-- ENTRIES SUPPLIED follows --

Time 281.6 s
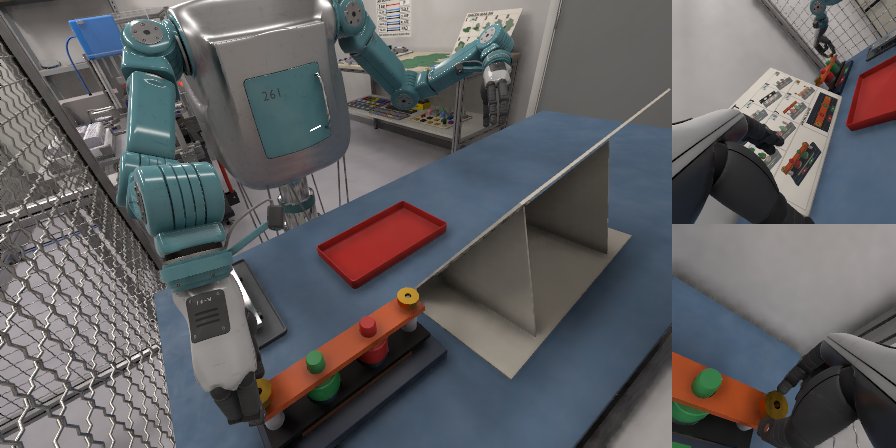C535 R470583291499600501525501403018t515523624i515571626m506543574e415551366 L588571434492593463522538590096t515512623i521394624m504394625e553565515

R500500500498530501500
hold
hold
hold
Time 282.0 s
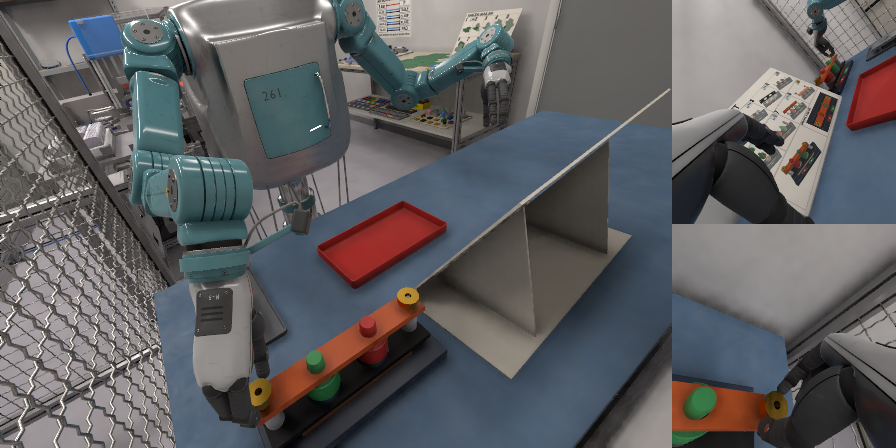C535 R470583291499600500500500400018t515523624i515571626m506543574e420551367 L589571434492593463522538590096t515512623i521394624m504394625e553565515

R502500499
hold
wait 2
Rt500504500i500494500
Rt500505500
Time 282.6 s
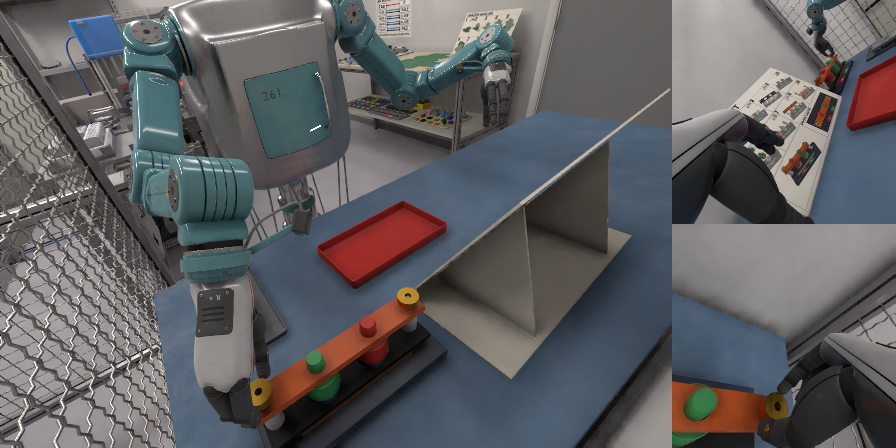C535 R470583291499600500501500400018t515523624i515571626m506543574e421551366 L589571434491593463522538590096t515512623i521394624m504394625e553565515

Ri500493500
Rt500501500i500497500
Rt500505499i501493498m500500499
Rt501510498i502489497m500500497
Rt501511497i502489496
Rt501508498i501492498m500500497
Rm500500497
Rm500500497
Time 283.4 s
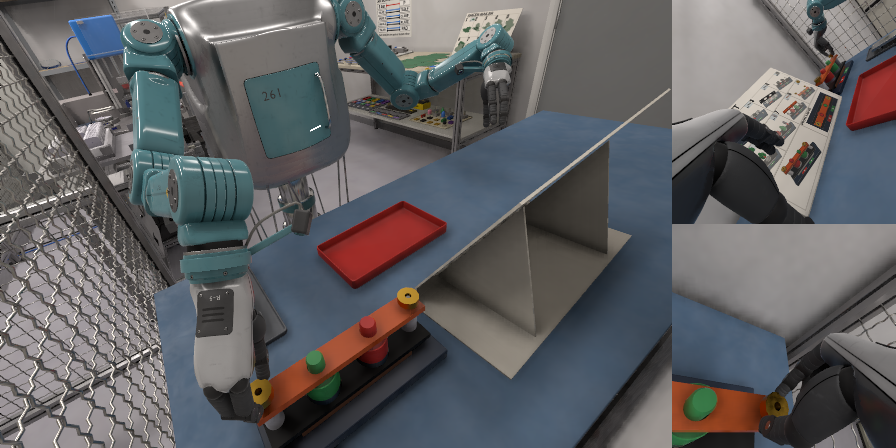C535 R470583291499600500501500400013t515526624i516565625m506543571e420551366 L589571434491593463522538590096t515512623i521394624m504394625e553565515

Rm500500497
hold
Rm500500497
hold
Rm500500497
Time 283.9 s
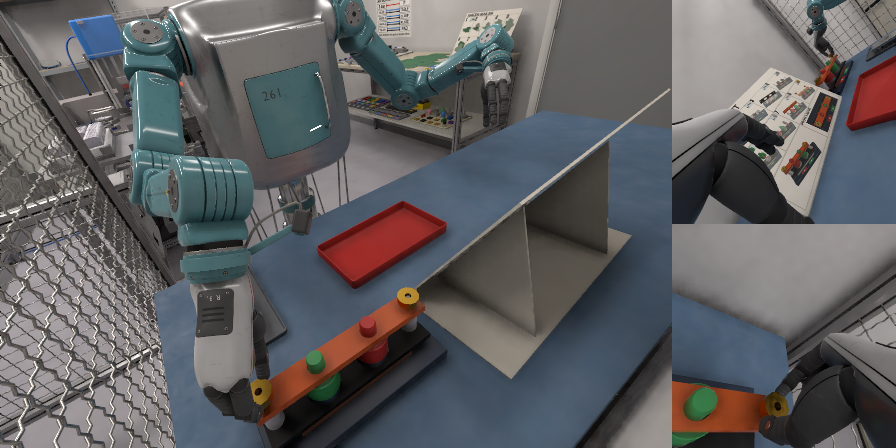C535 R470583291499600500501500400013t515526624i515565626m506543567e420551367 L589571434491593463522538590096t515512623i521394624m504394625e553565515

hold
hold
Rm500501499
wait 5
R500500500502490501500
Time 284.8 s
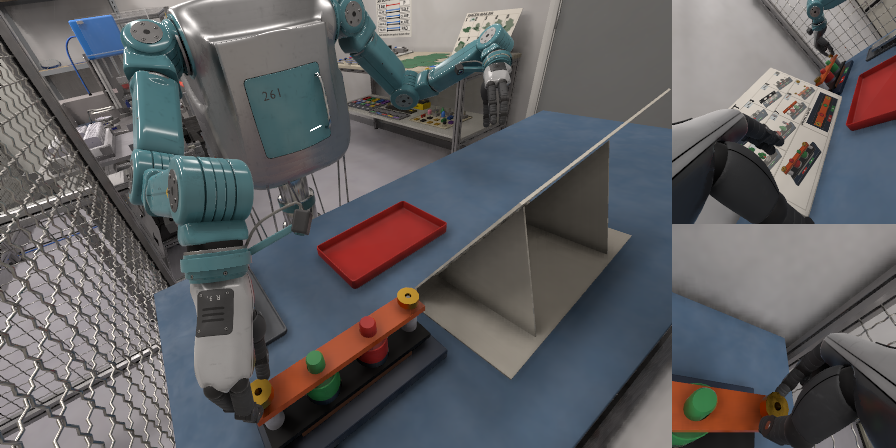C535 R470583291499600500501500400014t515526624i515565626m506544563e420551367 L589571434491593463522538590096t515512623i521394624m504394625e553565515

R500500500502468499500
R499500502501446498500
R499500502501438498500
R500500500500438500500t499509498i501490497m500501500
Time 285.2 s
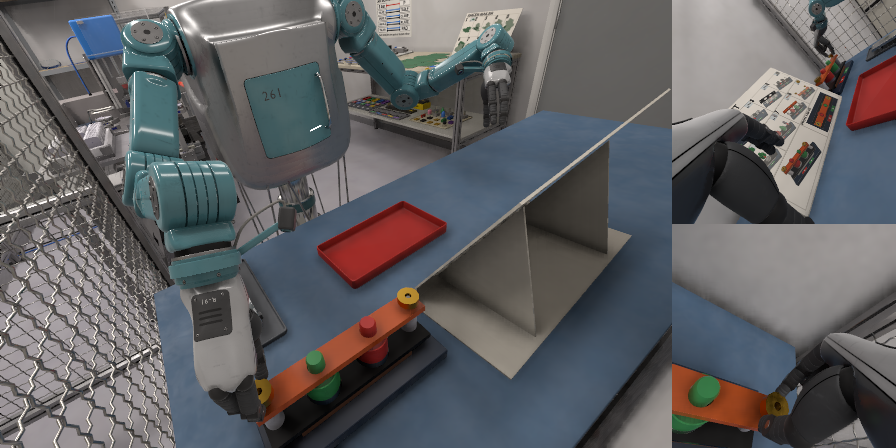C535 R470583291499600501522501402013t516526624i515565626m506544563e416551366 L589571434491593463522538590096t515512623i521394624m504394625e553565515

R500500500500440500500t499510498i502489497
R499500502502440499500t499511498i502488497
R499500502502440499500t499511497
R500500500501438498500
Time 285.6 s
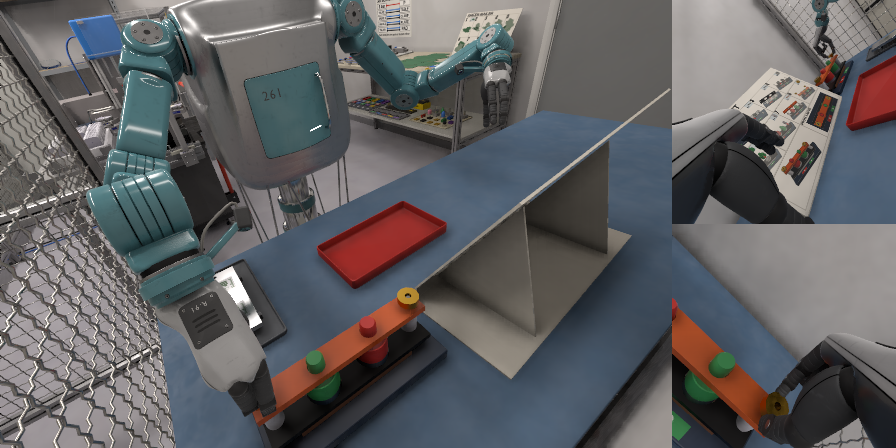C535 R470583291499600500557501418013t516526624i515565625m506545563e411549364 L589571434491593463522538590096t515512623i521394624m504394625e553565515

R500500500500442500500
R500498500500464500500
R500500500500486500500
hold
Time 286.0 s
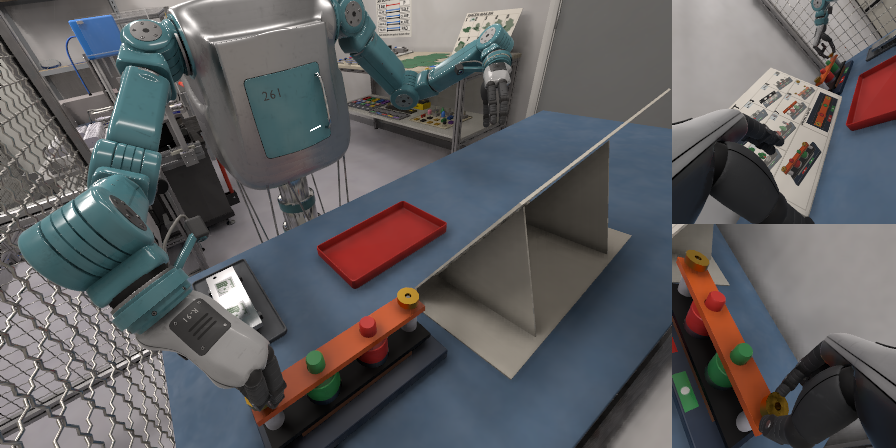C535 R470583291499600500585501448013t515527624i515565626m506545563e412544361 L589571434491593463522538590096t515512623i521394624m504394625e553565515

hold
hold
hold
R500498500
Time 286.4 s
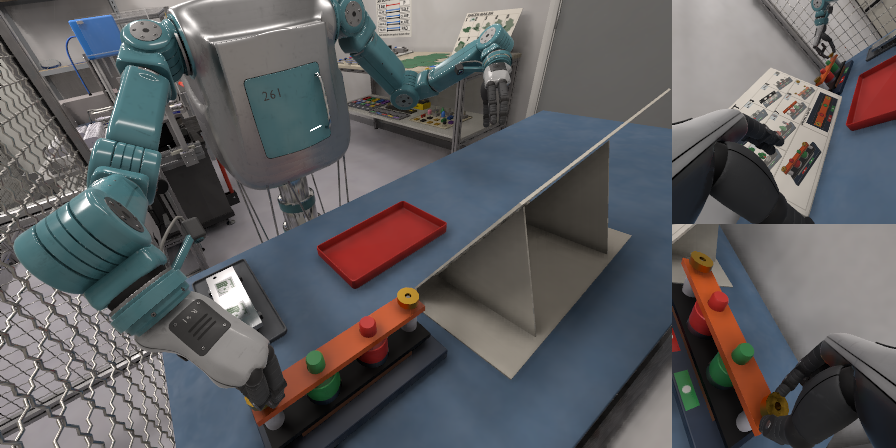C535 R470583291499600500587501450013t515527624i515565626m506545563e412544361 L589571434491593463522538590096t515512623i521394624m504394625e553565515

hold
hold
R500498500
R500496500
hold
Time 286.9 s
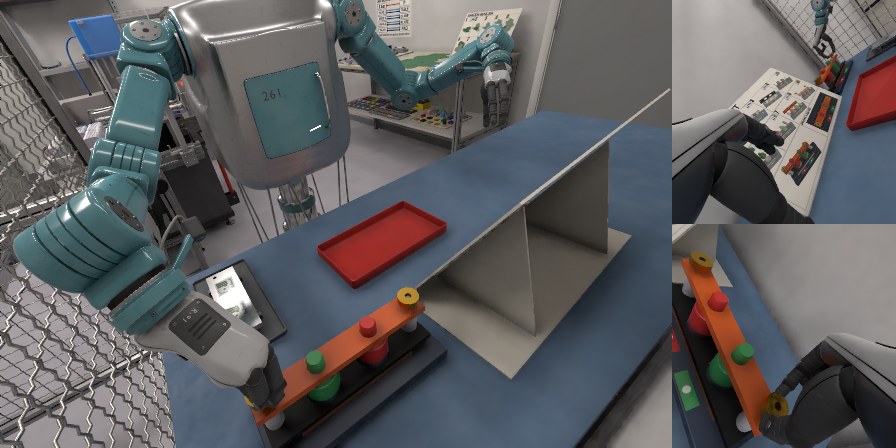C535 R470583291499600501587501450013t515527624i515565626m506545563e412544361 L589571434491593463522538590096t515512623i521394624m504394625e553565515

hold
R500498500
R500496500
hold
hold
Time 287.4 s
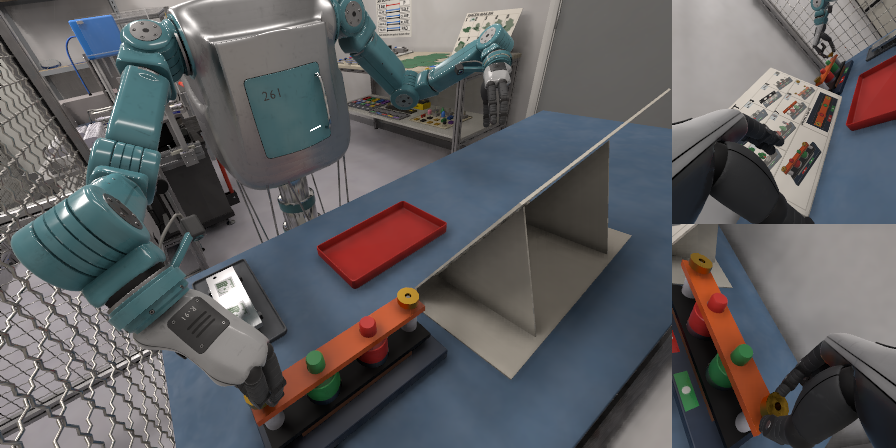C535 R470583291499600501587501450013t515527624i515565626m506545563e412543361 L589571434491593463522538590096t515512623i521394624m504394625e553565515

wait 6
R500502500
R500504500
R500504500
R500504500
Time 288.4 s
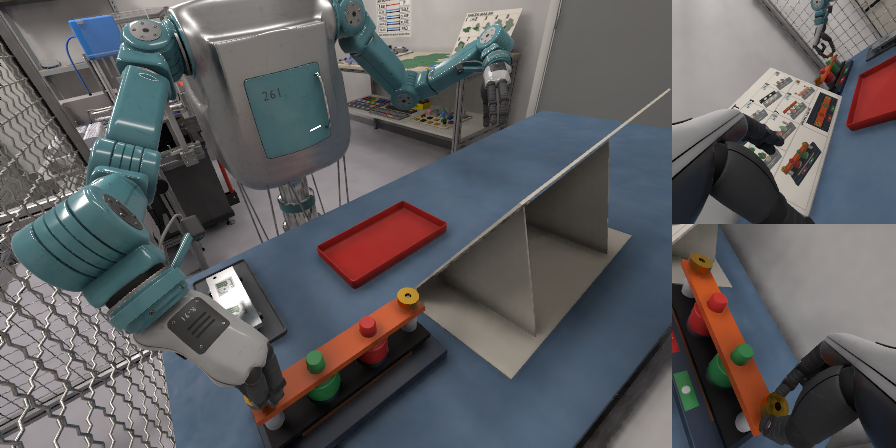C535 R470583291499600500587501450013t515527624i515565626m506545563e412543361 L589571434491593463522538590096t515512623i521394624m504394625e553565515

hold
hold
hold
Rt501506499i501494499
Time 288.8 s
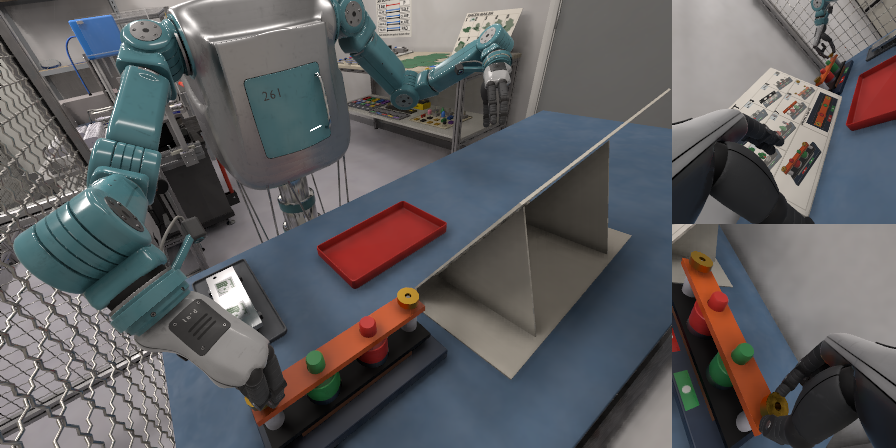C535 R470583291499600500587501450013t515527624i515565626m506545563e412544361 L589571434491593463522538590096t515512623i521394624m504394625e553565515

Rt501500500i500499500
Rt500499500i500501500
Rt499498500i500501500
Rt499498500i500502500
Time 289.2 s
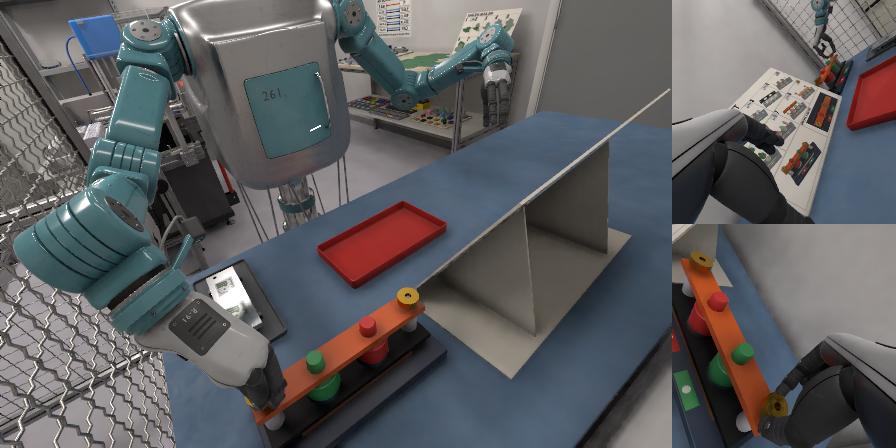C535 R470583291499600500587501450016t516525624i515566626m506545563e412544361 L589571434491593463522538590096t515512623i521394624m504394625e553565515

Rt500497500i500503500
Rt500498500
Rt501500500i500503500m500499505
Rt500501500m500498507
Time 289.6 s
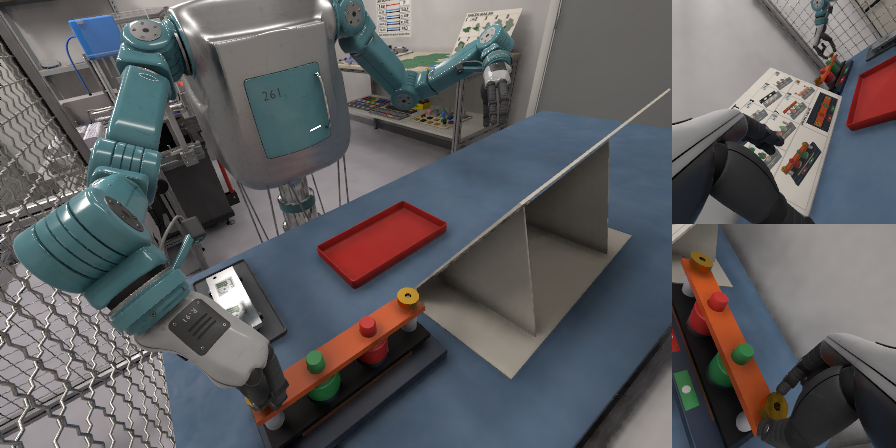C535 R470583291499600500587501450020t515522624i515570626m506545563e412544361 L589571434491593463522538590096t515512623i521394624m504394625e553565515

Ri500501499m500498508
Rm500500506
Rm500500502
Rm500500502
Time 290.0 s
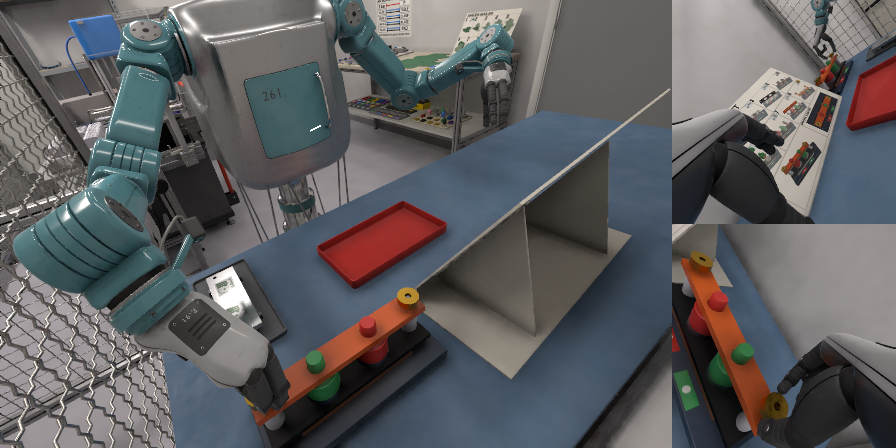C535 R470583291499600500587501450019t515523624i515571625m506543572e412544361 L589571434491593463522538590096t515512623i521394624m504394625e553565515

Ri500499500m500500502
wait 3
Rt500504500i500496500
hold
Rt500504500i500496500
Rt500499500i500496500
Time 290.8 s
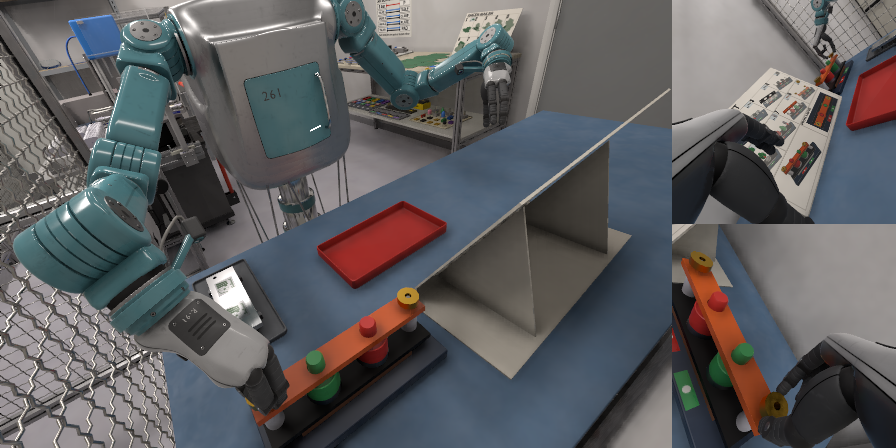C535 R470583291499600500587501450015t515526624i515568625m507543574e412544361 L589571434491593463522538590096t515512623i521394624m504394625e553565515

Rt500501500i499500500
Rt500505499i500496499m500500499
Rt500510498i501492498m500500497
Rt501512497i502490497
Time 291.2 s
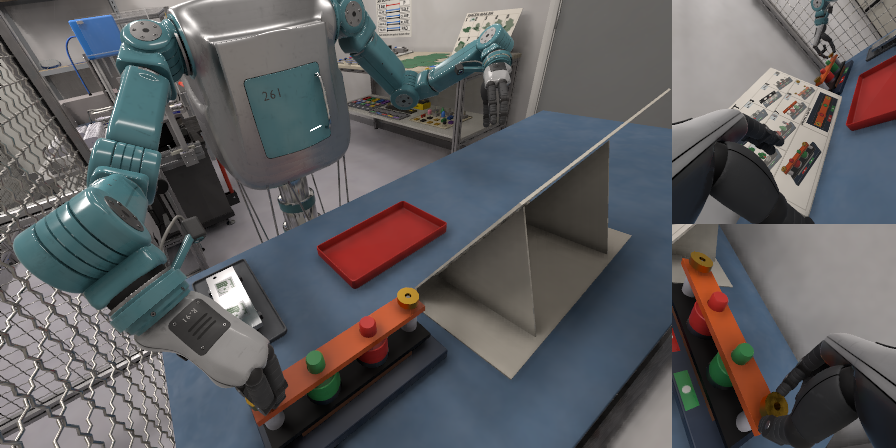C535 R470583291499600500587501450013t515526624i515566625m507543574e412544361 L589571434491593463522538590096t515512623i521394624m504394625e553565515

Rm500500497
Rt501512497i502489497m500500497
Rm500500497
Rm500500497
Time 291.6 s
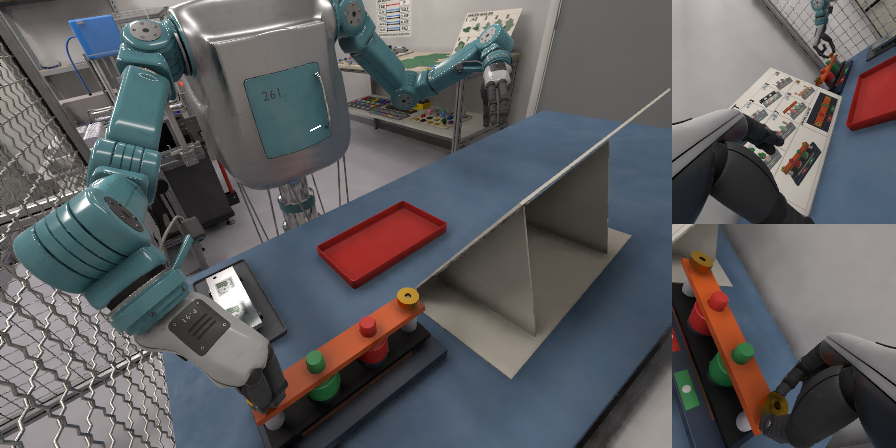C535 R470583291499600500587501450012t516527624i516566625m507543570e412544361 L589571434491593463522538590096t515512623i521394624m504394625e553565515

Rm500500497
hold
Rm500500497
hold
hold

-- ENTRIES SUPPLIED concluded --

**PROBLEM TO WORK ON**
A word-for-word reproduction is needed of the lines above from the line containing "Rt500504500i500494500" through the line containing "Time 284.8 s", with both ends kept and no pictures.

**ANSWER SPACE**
Rt500504500i500494500
Rt500505500
Time 282.6 s
C535 R470583291499600500501500400018t515523624i515571626m506543574e421551366 L589571434491593463522538590096t515512623i521394624m504394625e553565515

Ri500493500
Rt500501500i500497500
Rt500505499i501493498m500500499
Rt501510498i502489497m500500497
Rt501511497i502489496
Rt501508498i501492498m500500497
Rm500500497
Rm500500497
Time 283.4 s
C535 R470583291499600500501500400013t515526624i516565625m506543571e420551366 L589571434491593463522538590096t515512623i521394624m504394625e553565515

Rm500500497
hold
Rm500500497
hold
Rm500500497
Time 283.9 s
C535 R470583291499600500501500400013t515526624i515565626m506543567e420551367 L589571434491593463522538590096t515512623i521394624m504394625e553565515

hold
hold
Rm500501499
wait 5
R500500500502490501500
Time 284.8 s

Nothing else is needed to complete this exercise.